MORGAN HILL – Reservations were voiced loud and clear at Thursday night’s public workshop on the county courthouse proposed for the downtown area. Neighbors of the Creekside area, east of Butterfield and near El Toro School remained unconvinced that the center will not irretrievably change the neighborhood – for the worse.
The City Council voiced some reservations at a workshop earlier in the day but liked the building’s look better than at the design’s previous outings.
On Wednesday, the council will review the draft environmental impact report) on the Santa Clara County Justice Center project and take more public comment.
The neighbors denied that the center would enhance the area or reflect Morgan Hill’s current architecture.
“This building looks like it belongs at First and Hedding,” said resident and courthouse neighbor Andy Walton, referring to the county building in downtown San Jose.
“This building will change the feel of our downtown,” said Nancy Domnauer, another neighbor.
Many nearby residents have opposed the courthouse since its location was announced.
Project Manager Alicia Flynn introduced architects Chuck Drulis and Mallory Cusenbery, who went head to head with the neighbors concerned also with drainage, parking and the center’s security.
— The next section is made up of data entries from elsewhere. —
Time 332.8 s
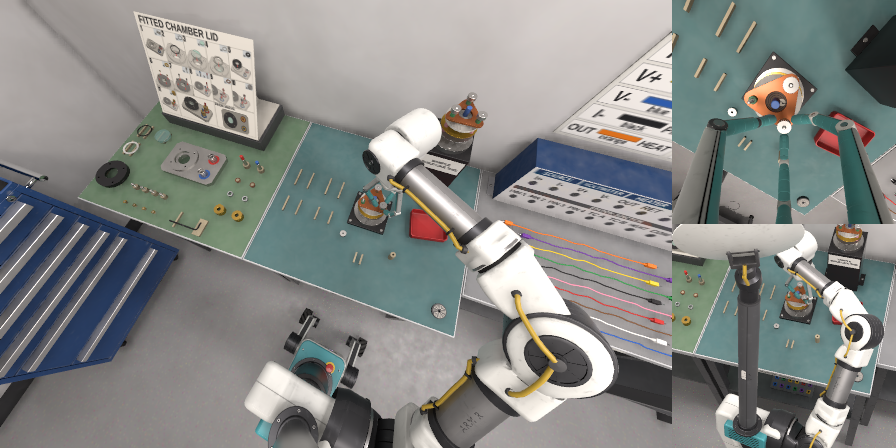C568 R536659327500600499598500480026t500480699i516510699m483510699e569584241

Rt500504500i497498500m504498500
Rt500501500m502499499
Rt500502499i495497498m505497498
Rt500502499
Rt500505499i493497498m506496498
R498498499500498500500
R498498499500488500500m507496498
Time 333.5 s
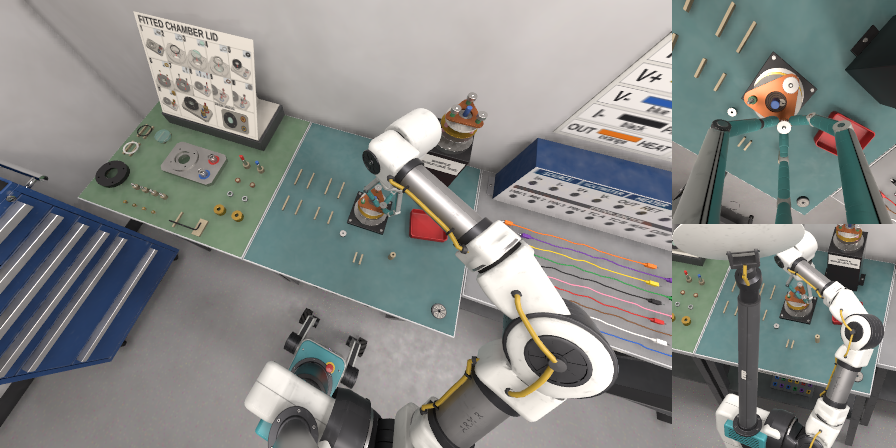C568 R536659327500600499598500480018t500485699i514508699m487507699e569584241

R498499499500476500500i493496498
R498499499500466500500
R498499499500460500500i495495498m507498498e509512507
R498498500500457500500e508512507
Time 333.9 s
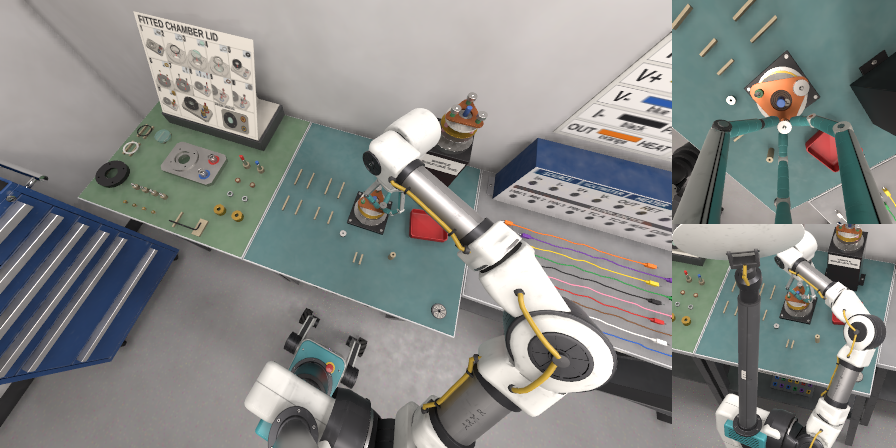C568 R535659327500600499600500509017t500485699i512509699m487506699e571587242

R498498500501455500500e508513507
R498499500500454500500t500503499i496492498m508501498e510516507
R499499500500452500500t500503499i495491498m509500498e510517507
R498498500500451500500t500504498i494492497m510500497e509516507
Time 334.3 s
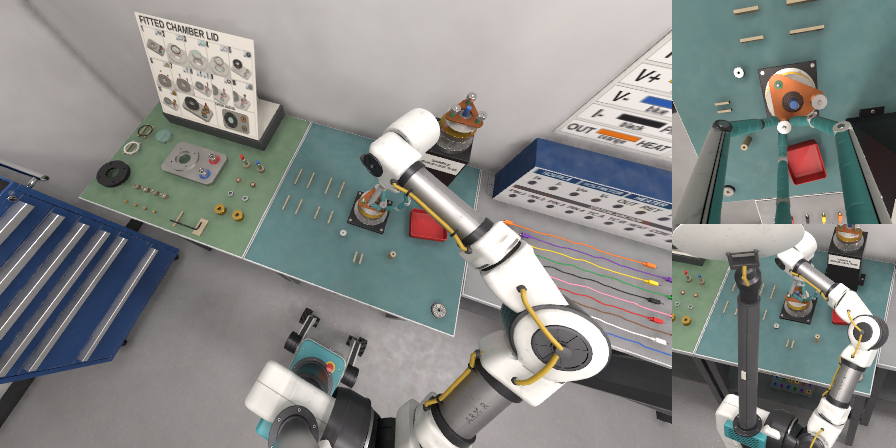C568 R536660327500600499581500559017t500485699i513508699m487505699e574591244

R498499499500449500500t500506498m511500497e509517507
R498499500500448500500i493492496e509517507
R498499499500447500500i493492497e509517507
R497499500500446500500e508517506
Drulis asked for photos the neighbors brought showing the site flooded from the December rains.
“Will prisoners be released at the courthouse?” asked neighbor Jacqueline Cortis.
Both Flynn and Judge Kenneth Shapero, a Morgan Hill resident who would hold court in the new building, assured her that prisoners are only released from the downtown (San Jose) jail and never from the courthouse.
“They are transported back to the jail in San Jose or Milpitas,” Shapero said, “for processing and paperwork.”
Flynn also reassured the neighbors that prisoners will arrive in the morning in a jail bus that will enter a secure, enclosed “sally port” between the two buildings. Prisoners would be unloaded underground.
The 80,000-square-foot, $40 million, two-building center is planned for Butterfield Boulevard and West Diana Avenue on a site next to the railroad tracks and south of the Caltrain park and ride lot. A smaller one-story building on the north would house district attorney, probation and public defender offices.
Six courtrooms, a holding facility for prisoners, jury rooms and related offices would occupy a 35-foot high building on the south side.
The center is designed with two separate buildings because the state plans to take over the court system by 2007 and, Carruth said, an already-divided center would ease the transition.
The City of Morgan Hill agreed to contribute $7 million of its Redevelopment Agency funds to the courthouse project in return for the county not challenging, legally, the extension of the city’s RDA. The county is abandoning the San Martin courthouse because it has outgrown the site and the existing building is so riddled with mold inside and out that it had to be closed.
Another workshop on the courthouse design has been set for Wednesday, April 9. If the present schedule is followed, the justice center will be occupied by December 2005.